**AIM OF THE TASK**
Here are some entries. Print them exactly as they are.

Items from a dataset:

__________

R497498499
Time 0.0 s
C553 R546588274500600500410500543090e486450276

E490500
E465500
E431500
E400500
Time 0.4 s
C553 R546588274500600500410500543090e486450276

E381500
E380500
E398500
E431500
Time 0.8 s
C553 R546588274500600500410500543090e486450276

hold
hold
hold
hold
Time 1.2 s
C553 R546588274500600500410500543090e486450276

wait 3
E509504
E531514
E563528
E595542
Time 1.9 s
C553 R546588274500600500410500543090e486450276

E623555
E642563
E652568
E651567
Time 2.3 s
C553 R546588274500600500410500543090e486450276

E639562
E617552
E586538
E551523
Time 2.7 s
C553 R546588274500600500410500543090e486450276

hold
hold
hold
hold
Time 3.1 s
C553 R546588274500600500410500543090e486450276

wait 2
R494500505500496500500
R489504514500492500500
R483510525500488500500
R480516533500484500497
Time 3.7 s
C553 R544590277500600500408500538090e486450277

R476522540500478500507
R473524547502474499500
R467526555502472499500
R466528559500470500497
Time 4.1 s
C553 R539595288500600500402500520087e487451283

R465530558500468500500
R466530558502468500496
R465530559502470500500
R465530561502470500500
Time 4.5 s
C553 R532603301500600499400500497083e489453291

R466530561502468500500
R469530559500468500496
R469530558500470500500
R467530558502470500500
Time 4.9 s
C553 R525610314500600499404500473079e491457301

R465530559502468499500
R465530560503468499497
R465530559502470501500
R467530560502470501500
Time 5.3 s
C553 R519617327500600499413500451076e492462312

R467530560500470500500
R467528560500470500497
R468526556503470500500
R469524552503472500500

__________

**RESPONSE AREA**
R497498499
Time 0.0 s
C553 R546588274500600500410500543090e486450276

E490500
E465500
E431500
E400500
Time 0.4 s
C553 R546588274500600500410500543090e486450276

E381500
E380500
E398500
E431500
Time 0.8 s
C553 R546588274500600500410500543090e486450276

hold
hold
hold
hold
Time 1.2 s
C553 R546588274500600500410500543090e486450276

wait 3
E509504
E531514
E563528
E595542
Time 1.9 s
C553 R546588274500600500410500543090e486450276

E623555
E642563
E652568
E651567
Time 2.3 s
C553 R546588274500600500410500543090e486450276

E639562
E617552
E586538
E551523
Time 2.7 s
C553 R546588274500600500410500543090e486450276

hold
hold
hold
hold
Time 3.1 s
C553 R546588274500600500410500543090e486450276

wait 2
R494500505500496500500
R489504514500492500500
R483510525500488500500
R480516533500484500497
Time 3.7 s
C553 R544590277500600500408500538090e486450277

R476522540500478500507
R473524547502474499500
R467526555502472499500
R466528559500470500497
Time 4.1 s
C553 R539595288500600500402500520087e487451283

R465530558500468500500
R466530558502468500496
R465530559502470500500
R465530561502470500500
Time 4.5 s
C553 R532603301500600499400500497083e489453291

R466530561502468500500
R469530559500468500496
R469530558500470500500
R467530558502470500500
Time 4.9 s
C553 R525610314500600499404500473079e491457301

R465530559502468499500
R465530560503468499497
R465530559502470501500
R467530560502470501500
Time 5.3 s
C553 R519617327500600499413500451076e492462312

R467530560500470500500
R467528560500470500497
R468526556503470500500
R469524552503472500500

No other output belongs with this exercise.